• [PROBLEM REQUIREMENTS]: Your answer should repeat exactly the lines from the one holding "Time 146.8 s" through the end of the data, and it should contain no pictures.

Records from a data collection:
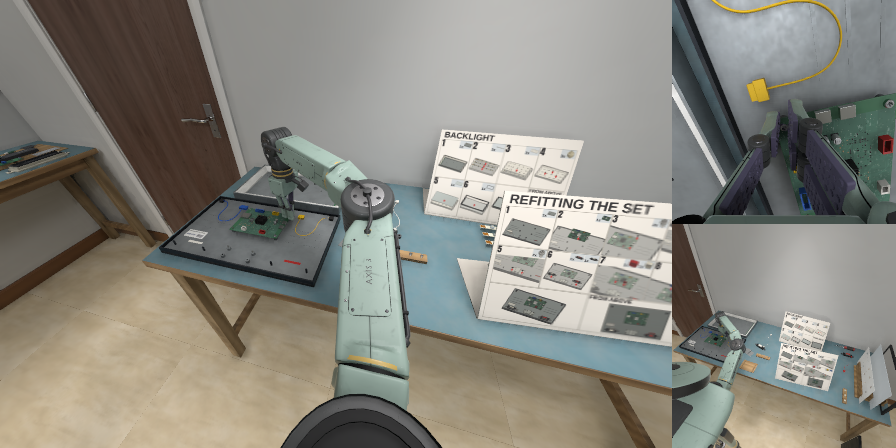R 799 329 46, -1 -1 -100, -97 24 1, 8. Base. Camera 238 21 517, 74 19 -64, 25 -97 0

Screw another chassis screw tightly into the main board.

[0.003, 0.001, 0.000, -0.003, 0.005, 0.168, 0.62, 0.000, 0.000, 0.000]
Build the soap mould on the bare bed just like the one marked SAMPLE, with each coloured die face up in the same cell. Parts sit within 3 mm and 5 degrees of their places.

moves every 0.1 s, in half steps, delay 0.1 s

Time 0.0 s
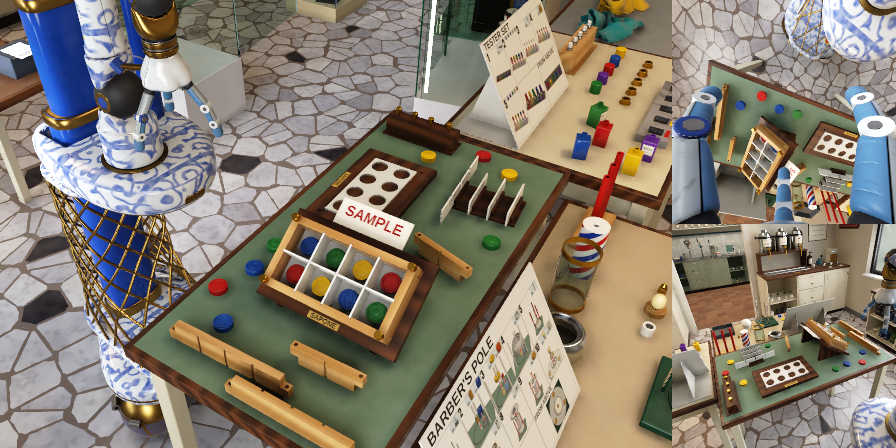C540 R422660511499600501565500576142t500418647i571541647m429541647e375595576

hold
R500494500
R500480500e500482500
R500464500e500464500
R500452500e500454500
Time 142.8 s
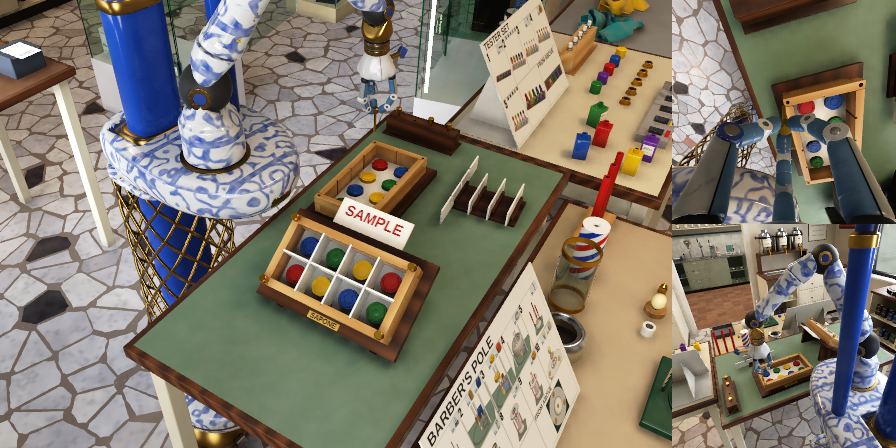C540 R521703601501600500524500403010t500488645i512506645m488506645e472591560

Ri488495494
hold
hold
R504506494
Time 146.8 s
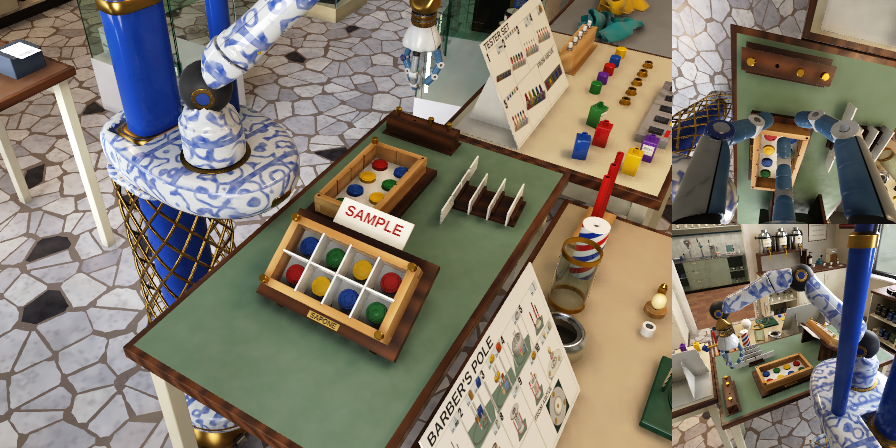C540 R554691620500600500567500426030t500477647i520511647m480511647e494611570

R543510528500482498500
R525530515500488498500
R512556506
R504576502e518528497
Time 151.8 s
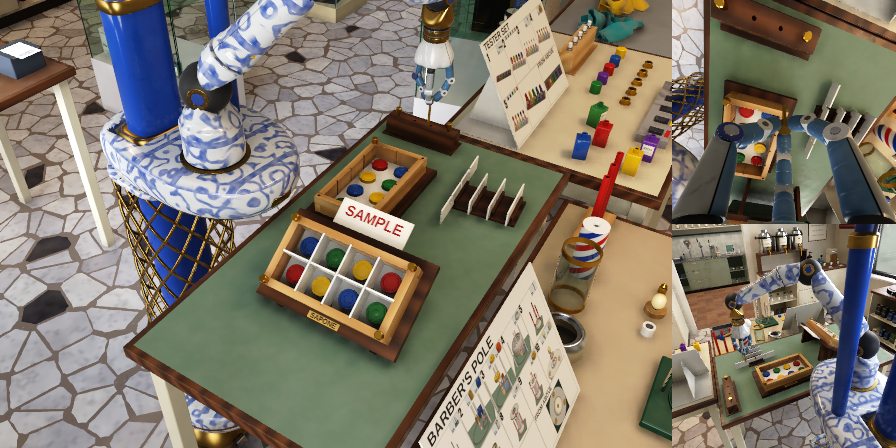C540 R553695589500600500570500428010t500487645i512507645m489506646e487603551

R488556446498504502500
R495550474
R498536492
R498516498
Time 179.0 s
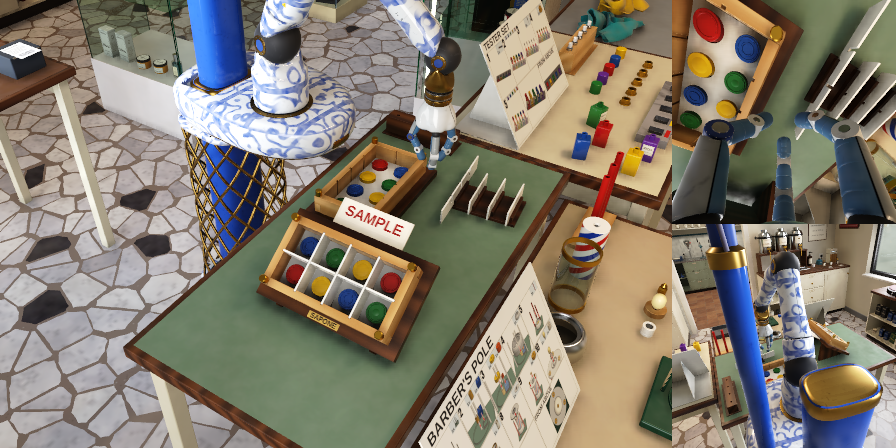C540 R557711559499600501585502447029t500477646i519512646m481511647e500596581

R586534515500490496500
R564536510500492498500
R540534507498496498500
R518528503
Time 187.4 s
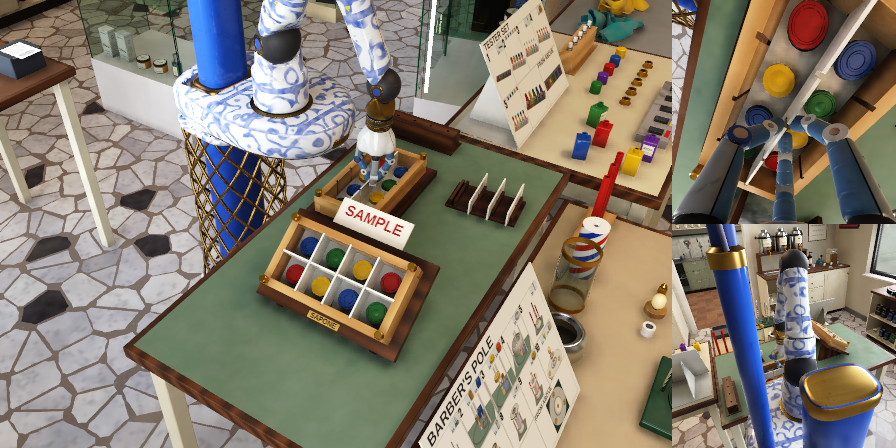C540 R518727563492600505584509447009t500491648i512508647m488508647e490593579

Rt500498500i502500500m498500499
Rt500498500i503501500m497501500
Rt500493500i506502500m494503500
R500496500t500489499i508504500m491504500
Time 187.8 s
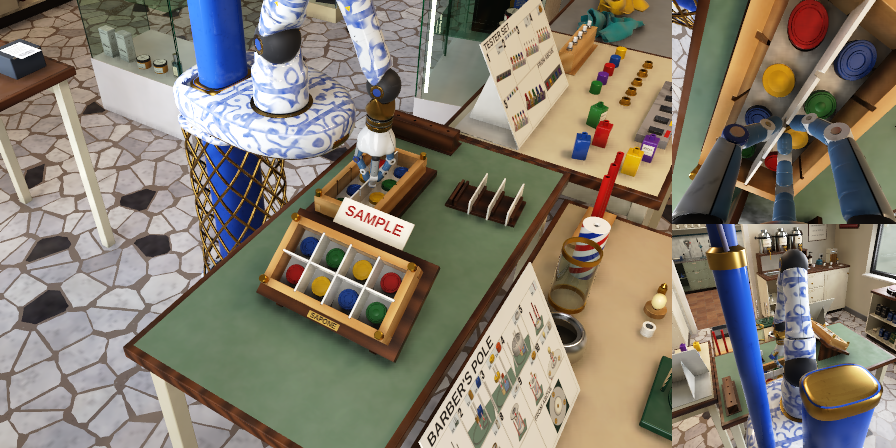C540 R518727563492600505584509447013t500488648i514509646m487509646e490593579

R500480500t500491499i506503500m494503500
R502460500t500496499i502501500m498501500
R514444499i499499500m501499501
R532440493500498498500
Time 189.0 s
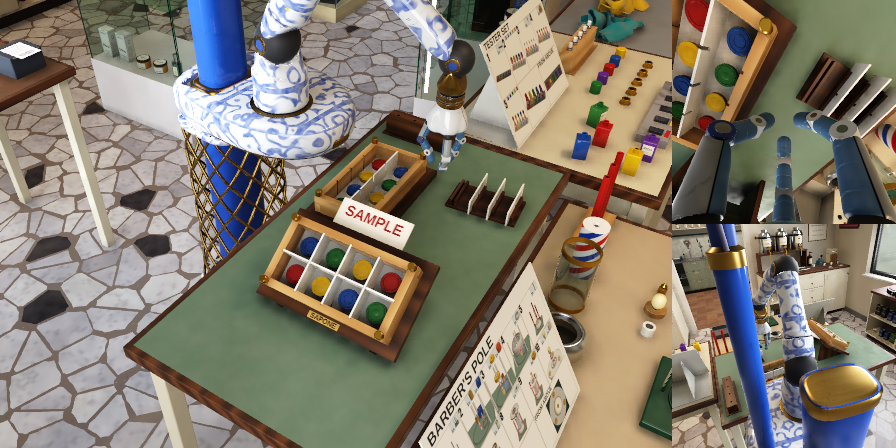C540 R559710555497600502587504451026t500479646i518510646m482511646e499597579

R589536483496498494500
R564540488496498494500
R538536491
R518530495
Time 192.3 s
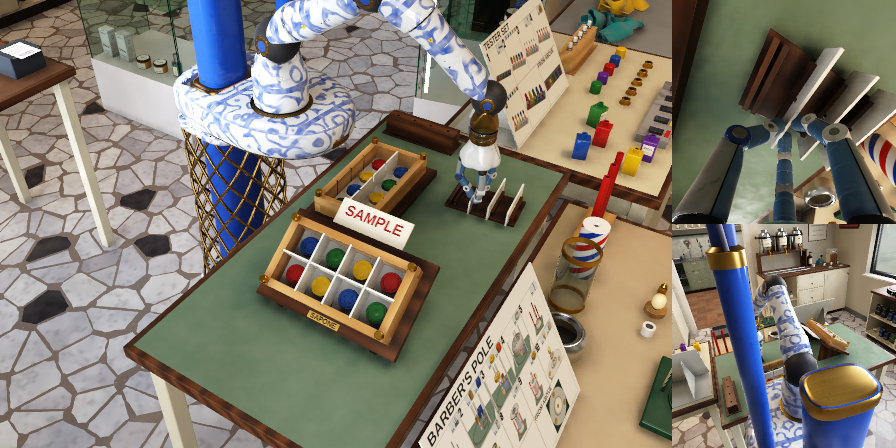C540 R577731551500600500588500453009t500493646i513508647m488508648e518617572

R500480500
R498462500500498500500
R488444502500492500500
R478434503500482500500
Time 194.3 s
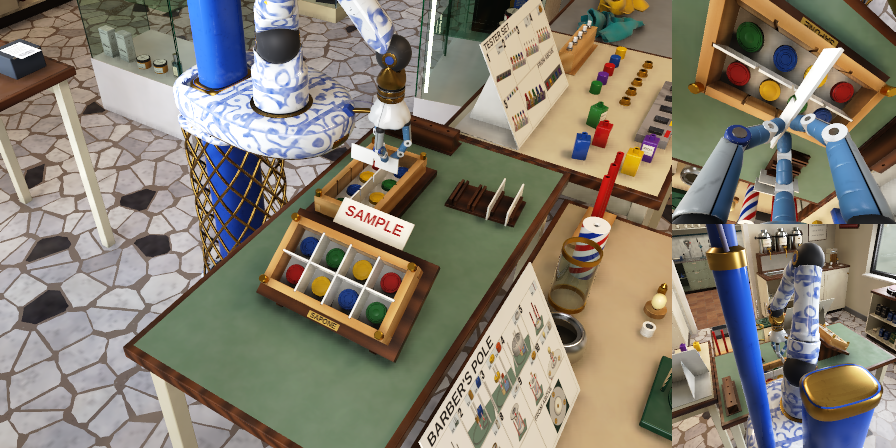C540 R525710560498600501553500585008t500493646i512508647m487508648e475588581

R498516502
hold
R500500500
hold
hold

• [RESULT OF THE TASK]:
Time 146.8 s
C540 R554691620500600500567500426030t500477647i520511647m480511647e494611570

R543510528500482498500
R525530515500488498500
R512556506
R504576502e518528497
Time 151.8 s
C540 R553695589500600500570500428010t500487645i512507645m489506646e487603551

R488556446498504502500
R495550474
R498536492
R498516498
Time 179.0 s
C540 R557711559499600501585502447029t500477646i519512646m481511647e500596581

R586534515500490496500
R564536510500492498500
R540534507498496498500
R518528503
Time 187.4 s
C540 R518727563492600505584509447009t500491648i512508647m488508647e490593579

Rt500498500i502500500m498500499
Rt500498500i503501500m497501500
Rt500493500i506502500m494503500
R500496500t500489499i508504500m491504500
Time 187.8 s
C540 R518727563492600505584509447013t500488648i514509646m487509646e490593579

R500480500t500491499i506503500m494503500
R502460500t500496499i502501500m498501500
R514444499i499499500m501499501
R532440493500498498500
Time 189.0 s
C540 R559710555497600502587504451026t500479646i518510646m482511646e499597579

R589536483496498494500
R564540488496498494500
R538536491
R518530495
Time 192.3 s
C540 R577731551500600500588500453009t500493646i513508647m488508648e518617572

R500480500
R498462500500498500500
R488444502500492500500
R478434503500482500500
Time 194.3 s
C540 R525710560498600501553500585008t500493646i512508647m487508648e475588581

R498516502
hold
R500500500
hold
hold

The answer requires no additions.